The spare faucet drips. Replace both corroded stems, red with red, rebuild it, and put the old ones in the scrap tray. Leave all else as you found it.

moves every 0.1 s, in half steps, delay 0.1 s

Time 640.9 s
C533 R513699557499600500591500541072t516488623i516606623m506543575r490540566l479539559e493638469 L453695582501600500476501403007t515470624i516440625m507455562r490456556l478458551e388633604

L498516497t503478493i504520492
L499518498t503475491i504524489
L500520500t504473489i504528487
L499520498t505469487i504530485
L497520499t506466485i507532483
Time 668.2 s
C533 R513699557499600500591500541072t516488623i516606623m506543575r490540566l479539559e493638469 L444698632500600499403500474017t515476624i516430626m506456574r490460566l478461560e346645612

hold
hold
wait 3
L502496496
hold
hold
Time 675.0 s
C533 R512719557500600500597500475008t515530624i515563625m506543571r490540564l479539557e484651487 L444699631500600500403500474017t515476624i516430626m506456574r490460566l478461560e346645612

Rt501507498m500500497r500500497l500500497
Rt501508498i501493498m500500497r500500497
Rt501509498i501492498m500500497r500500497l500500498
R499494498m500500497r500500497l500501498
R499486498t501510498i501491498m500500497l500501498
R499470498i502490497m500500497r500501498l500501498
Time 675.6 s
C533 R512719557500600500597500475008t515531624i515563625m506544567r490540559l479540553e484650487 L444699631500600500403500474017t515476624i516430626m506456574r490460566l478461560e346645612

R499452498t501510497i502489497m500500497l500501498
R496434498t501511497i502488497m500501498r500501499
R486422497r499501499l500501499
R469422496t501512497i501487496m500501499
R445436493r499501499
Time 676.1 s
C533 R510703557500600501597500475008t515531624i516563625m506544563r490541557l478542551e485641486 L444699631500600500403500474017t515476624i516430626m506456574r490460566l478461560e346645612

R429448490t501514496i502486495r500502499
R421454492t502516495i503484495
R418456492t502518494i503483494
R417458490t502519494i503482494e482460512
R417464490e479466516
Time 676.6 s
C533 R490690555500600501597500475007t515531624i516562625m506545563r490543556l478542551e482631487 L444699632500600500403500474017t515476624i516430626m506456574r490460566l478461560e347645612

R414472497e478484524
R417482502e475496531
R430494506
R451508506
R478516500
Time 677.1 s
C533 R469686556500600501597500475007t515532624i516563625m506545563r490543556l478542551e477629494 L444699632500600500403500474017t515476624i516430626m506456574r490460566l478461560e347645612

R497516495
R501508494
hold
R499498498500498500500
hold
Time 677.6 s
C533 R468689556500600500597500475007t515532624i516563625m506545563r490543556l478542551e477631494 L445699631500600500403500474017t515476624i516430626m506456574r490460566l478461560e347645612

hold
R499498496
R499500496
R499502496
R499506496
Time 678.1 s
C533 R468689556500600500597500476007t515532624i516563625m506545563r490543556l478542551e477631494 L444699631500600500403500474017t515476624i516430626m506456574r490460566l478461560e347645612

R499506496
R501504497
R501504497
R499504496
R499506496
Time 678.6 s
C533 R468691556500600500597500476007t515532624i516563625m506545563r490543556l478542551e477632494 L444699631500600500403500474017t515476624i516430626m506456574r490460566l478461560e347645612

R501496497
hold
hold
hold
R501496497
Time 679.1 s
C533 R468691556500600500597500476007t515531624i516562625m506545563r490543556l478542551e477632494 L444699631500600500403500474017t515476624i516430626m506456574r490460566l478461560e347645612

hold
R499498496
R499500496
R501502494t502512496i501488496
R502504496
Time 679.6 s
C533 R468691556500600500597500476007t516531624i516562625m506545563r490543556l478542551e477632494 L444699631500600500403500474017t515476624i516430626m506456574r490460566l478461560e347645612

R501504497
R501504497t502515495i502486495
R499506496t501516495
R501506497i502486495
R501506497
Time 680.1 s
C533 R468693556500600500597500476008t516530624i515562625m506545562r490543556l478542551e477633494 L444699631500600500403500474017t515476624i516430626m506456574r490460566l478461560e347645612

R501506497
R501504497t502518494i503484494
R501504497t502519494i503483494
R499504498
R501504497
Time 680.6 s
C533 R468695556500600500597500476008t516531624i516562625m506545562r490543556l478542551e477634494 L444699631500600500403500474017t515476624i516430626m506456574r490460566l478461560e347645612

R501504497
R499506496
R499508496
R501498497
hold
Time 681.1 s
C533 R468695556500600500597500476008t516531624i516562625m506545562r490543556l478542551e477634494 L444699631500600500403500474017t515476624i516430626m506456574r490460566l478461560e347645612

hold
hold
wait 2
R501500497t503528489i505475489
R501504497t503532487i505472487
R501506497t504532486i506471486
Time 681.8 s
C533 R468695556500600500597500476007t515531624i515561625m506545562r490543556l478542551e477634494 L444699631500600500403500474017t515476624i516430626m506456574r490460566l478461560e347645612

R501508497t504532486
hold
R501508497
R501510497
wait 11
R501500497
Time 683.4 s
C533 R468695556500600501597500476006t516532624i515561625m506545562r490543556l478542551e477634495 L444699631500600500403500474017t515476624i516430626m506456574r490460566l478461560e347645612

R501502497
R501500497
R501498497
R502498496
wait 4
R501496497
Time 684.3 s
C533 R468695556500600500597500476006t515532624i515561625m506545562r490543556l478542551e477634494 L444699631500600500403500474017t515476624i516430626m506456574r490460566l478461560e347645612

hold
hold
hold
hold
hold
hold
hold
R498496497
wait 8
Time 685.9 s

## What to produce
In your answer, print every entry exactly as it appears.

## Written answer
The spare faucet drips. Replace both corroded stems, red with red, rebuild it, and put the old ones in the scrap tray. Leave all else as you found it.

moves every 0.1 s, in half steps, delay 0.1 s

Time 640.9 s
C533 R513699557499600500591500541072t516488623i516606623m506543575r490540566l479539559e493638469 L453695582501600500476501403007t515470624i516440625m507455562r490456556l478458551e388633604

L498516497t503478493i504520492
L499518498t503475491i504524489
L500520500t504473489i504528487
L499520498t505469487i504530485
L497520499t506466485i507532483
Time 668.2 s
C533 R513699557499600500591500541072t516488623i516606623m506543575r490540566l479539559e493638469 L444698632500600499403500474017t515476624i516430626m506456574r490460566l478461560e346645612

hold
hold
wait 3
L502496496
hold
hold
Time 675.0 s
C533 R512719557500600500597500475008t515530624i515563625m506543571r490540564l479539557e484651487 L444699631500600500403500474017t515476624i516430626m506456574r490460566l478461560e346645612

Rt501507498m500500497r500500497l500500497
Rt501508498i501493498m500500497r500500497
Rt501509498i501492498m500500497r500500497l500500498
R499494498m500500497r500500497l500501498
R499486498t501510498i501491498m500500497l500501498
R499470498i502490497m500500497r500501498l500501498
Time 675.6 s
C533 R512719557500600500597500475008t515531624i515563625m506544567r490540559l479540553e484650487 L444699631500600500403500474017t515476624i516430626m506456574r490460566l478461560e346645612

R499452498t501510497i502489497m500500497l500501498
R496434498t501511497i502488497m500501498r500501499
R486422497r499501499l500501499
R469422496t501512497i501487496m500501499
R445436493r499501499
Time 676.1 s
C533 R510703557500600501597500475008t515531624i516563625m506544563r490541557l478542551e485641486 L444699631500600500403500474017t515476624i516430626m506456574r490460566l478461560e346645612

R429448490t501514496i502486495r500502499
R421454492t502516495i503484495
R418456492t502518494i503483494
R417458490t502519494i503482494e482460512
R417464490e479466516
Time 676.6 s
C533 R490690555500600501597500475007t515531624i516562625m506545563r490543556l478542551e482631487 L444699632500600500403500474017t515476624i516430626m506456574r490460566l478461560e347645612

R414472497e478484524
R417482502e475496531
R430494506
R451508506
R478516500
Time 677.1 s
C533 R469686556500600501597500475007t515532624i516563625m506545563r490543556l478542551e477629494 L444699632500600500403500474017t515476624i516430626m506456574r490460566l478461560e347645612

R497516495
R501508494
hold
R499498498500498500500
hold
Time 677.6 s
C533 R468689556500600500597500475007t515532624i516563625m506545563r490543556l478542551e477631494 L445699631500600500403500474017t515476624i516430626m506456574r490460566l478461560e347645612

hold
R499498496
R499500496
R499502496
R499506496
Time 678.1 s
C533 R468689556500600500597500476007t515532624i516563625m506545563r490543556l478542551e477631494 L444699631500600500403500474017t515476624i516430626m506456574r490460566l478461560e347645612

R499506496
R501504497
R501504497
R499504496
R499506496
Time 678.6 s
C533 R468691556500600500597500476007t515532624i516563625m506545563r490543556l478542551e477632494 L444699631500600500403500474017t515476624i516430626m506456574r490460566l478461560e347645612

R501496497
hold
hold
hold
R501496497
Time 679.1 s
C533 R468691556500600500597500476007t515531624i516562625m506545563r490543556l478542551e477632494 L444699631500600500403500474017t515476624i516430626m506456574r490460566l478461560e347645612

hold
R499498496
R499500496
R501502494t502512496i501488496
R502504496
Time 679.6 s
C533 R468691556500600500597500476007t516531624i516562625m506545563r490543556l478542551e477632494 L444699631500600500403500474017t515476624i516430626m506456574r490460566l478461560e347645612

R501504497
R501504497t502515495i502486495
R499506496t501516495
R501506497i502486495
R501506497
Time 680.1 s
C533 R468693556500600500597500476008t516530624i515562625m506545562r490543556l478542551e477633494 L444699631500600500403500474017t515476624i516430626m506456574r490460566l478461560e347645612

R501506497
R501504497t502518494i503484494
R501504497t502519494i503483494
R499504498
R501504497
Time 680.6 s
C533 R468695556500600500597500476008t516531624i516562625m506545562r490543556l478542551e477634494 L444699631500600500403500474017t515476624i516430626m506456574r490460566l478461560e347645612

R501504497
R499506496
R499508496
R501498497
hold
Time 681.1 s
C533 R468695556500600500597500476008t516531624i516562625m506545562r490543556l478542551e477634494 L444699631500600500403500474017t515476624i516430626m506456574r490460566l478461560e347645612

hold
hold
wait 2
R501500497t503528489i505475489
R501504497t503532487i505472487
R501506497t504532486i506471486
Time 681.8 s
C533 R468695556500600500597500476007t515531624i515561625m506545562r490543556l478542551e477634494 L444699631500600500403500474017t515476624i516430626m506456574r490460566l478461560e347645612

R501508497t504532486
hold
R501508497
R501510497
wait 11
R501500497
Time 683.4 s
C533 R468695556500600501597500476006t516532624i515561625m506545562r490543556l478542551e477634495 L444699631500600500403500474017t515476624i516430626m506456574r490460566l478461560e347645612

R501502497
R501500497
R501498497
R502498496
wait 4
R501496497
Time 684.3 s
C533 R468695556500600500597500476006t515532624i515561625m506545562r490543556l478542551e477634494 L444699631500600500403500474017t515476624i516430626m506456574r490460566l478461560e347645612

hold
hold
hold
hold
hold
hold
hold
R498496497
wait 8
Time 685.9 s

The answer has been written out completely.